Note: This is a computable Jupyter notebook who's source code can be downloaded here.
Consider the following equation which describes the transverse deflection associated with a simply supported beam subject to a uniform transverse load $q(x)=q_0$,
\begin{equation} \frac{{\rm d}^2}{{\rm d}x^2} \left[ EI \frac{{\rm d}^2 w(x)}{{\rm d}x^2} \right] = q_0 \quad \text{for} \quad 0 < x < L, \notag \end{equation}subject to boundary conditions, \begin{equation} w(0) = EI \frac{{\rm d}^2 w(0)}{{\rm d}x^2} = 0, \quad \text{and} \quad w(L) = EI \frac{{\rm d}^2 w(L)}{{\rm d}x^2} = 0. \notag \end{equation}
Develop and clearly indicate the weak form of this differential equation.
Solution
To formulate the weak form of the differential equation, we start by writing the weighted integral statement. We move everything to one side of the equation, multiply through by a test function $\delta w(x)$, and itegrate over the domain of the problem.
$$ \int_0^L \delta w(x) \left( \frac{{\rm d}^2}{{\rm d}x^2} \left[ EI \frac{{\rm d}^2 w(x)}{{\rm d}x^2} \right] - q_0 \right) {\rm d}x = 0 $$To proceed with the integration-by-parts step, we need to know the identity for forth-order derivatives, i.e.
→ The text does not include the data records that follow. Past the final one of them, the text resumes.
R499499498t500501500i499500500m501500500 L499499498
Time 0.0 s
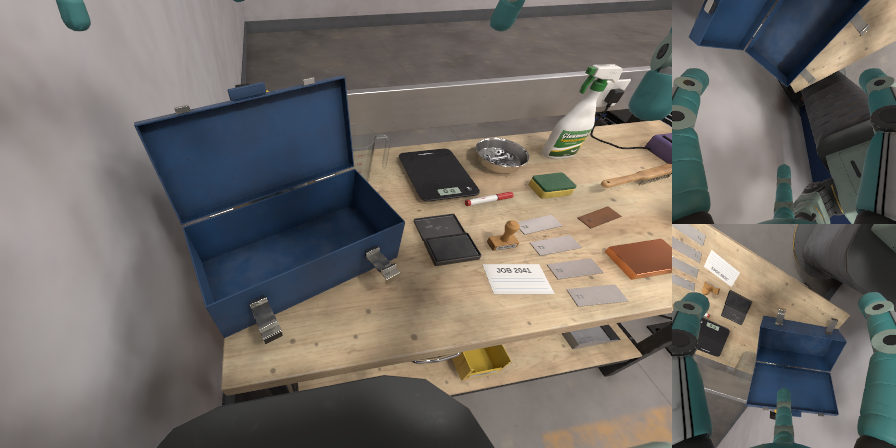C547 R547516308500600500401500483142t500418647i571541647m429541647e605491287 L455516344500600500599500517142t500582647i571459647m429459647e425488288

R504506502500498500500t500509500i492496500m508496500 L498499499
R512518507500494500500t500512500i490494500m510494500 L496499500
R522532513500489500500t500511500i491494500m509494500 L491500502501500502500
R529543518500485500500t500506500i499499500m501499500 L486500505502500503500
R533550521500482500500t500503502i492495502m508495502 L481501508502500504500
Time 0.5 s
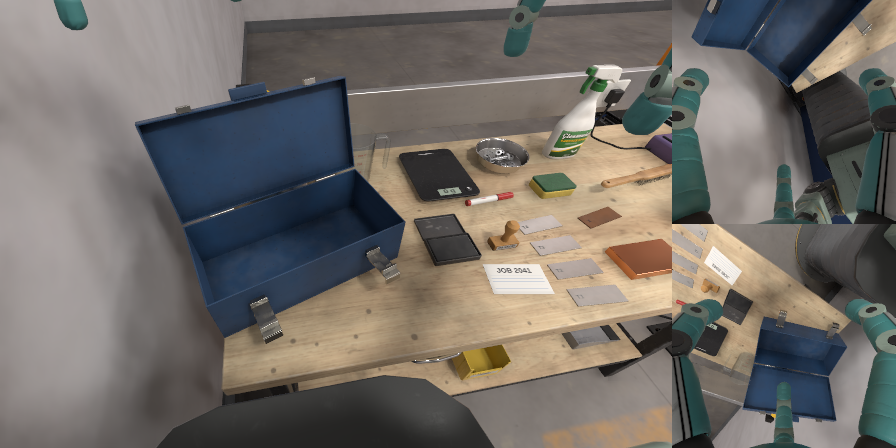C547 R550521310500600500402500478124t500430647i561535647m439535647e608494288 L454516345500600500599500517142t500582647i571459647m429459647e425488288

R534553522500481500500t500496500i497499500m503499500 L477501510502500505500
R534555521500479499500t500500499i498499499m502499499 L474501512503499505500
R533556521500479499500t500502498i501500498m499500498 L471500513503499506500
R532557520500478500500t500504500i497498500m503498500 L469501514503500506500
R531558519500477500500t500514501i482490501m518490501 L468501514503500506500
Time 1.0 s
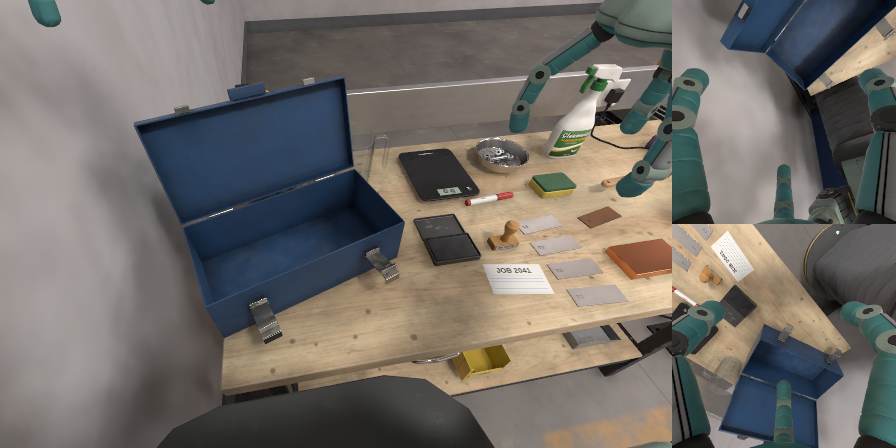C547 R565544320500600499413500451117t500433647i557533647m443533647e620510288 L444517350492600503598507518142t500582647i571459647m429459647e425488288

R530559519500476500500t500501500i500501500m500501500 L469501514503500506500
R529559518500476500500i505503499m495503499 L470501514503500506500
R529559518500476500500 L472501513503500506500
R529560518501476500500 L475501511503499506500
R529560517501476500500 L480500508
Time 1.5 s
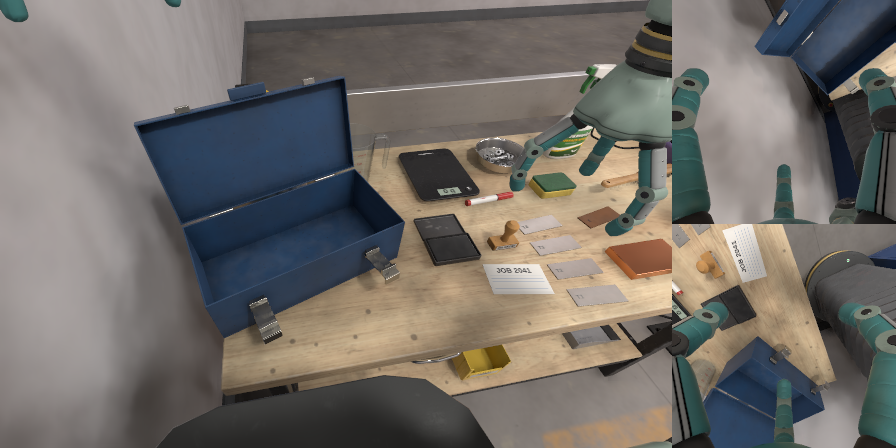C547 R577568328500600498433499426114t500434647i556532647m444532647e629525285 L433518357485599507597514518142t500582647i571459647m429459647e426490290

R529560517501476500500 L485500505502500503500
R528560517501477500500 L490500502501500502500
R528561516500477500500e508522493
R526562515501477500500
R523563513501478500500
\begin{align} \int_a^b v \frac{{\rm d}^4 w}{{\rm d}x^4} {\rm d}x = \int_a^b \frac{{\rm d}^2 w}{{\rm d}x^2} \frac{{\rm d}^2 v}{{\rm d}x^2} {\rm d}x &+ \frac{{\rm d}^2 w(a)}{{\rm d}x^2} \frac{{\rm d}^2 v(a)}{{\rm d}x^2} - \frac{{\rm d}^2 w(b)}{{\rm d}x^2} \frac{{\rm d}^2 w(b)}{{\rm d}x^2} \\ &+ v(b) \frac{{\rm d}^3 w(b)}{{\rm d}x^3} - v(a) \frac{{\rm d}^2 w(a)}{{\rm d}x^2} \end{align}If we let $a=0$, $b=L$, and $v =\delta w(x)$ we can write the first term of the weighted integral statement then as
\begin{align} EI \int_0^L \delta w(x) \frac{{\rm d}^4 w}{{\rm d}x^4} {\rm d}x &= EI\left[ \int_0^L \frac{{\rm d}^2 \delta w}{{\rm d}x^2} \frac{{\rm d}^2 w}{{\rm d}x^2} {\rm d}x + \frac{{\rm d}^2 \delta w(0)}{{\rm d}x^2} \frac{{\rm d}^2 w(0)}{{\rm d}x^2} - \frac{{\rm d}^2 \delta w(L)}{{\rm d}x^2} \frac{{\rm d}^2 w(L)}{{\rm d}x^2} \right. \\ & \left. + \, \delta w(L) \frac{{\rm d}^3 w(L)}{{\rm d}x^3} - \delta w(0) \frac{{\rm d}^2 w(0)}{{\rm d}x^2} \right] \end{align}after we apply the boundary conditions all but the first term on the right-hand side drop out, leaving
$$ EI \int_0^L \delta w(x) \frac{{\rm d}^4 w}{{\rm d}x^4} {\rm d}x = EI \int_0^L \frac{{\rm d}^2 \delta w}{{\rm d}x^2} \frac{{\rm d}^2 w}{{\rm d}x^2} {\rm d}x $$plugging this into the wieghted integral statement gives us the weak form of the differential equation:
$$ \int_0^L EI \frac{{\rm d}^2 \delta w}{{\rm d}x^2} \frac{{\rm d}^2 w}{{\rm d}x^2} - \delta w(x) q_0 {\rm d}x $$Using the following approximation for $u$,
\begin{equation} u \approx u_h = c_1 x \left ( x - L \right ), \notag \end{equation}use the Ritz method to determine the coefficient $c_1$.
Solution
Here our interpolating function is $\phi(x)=x(x-L)$ and in the Ritz method we use $\delta w(x) = \phi(x)$ and $w(x) = c_1 x(x-L)$. Plugging these into the weak form and evaluating the integral we have
from sympy import *
init_printing()
x, c1, L, q0, EI = symbols('x, c_1, L, q_0, EI')
phi1 = x * (x - L)
expr1 = integrate(EI * diff(c1 * phi1, x, 2) * diff(phi1, x, 2)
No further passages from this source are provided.